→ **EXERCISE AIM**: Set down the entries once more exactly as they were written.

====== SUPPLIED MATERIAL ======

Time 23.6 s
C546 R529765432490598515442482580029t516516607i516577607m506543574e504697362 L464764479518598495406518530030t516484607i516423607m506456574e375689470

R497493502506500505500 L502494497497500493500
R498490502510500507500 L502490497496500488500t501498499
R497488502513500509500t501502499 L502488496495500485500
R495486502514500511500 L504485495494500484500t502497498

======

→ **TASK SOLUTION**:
Time 23.6 s
C546 R529765432490598515442482580029t516516607i516577607m506543574e504697362 L464764479518598495406518530030t516484607i516423607m506456574e375689470

R497493502506500505500 L502494497497500493500
R498490502510500507500 L502490497496500488500t501498499
R497488502513500509500t501502499 L502488496495500485500
R495486502514500511500 L504485495494500484500t502497498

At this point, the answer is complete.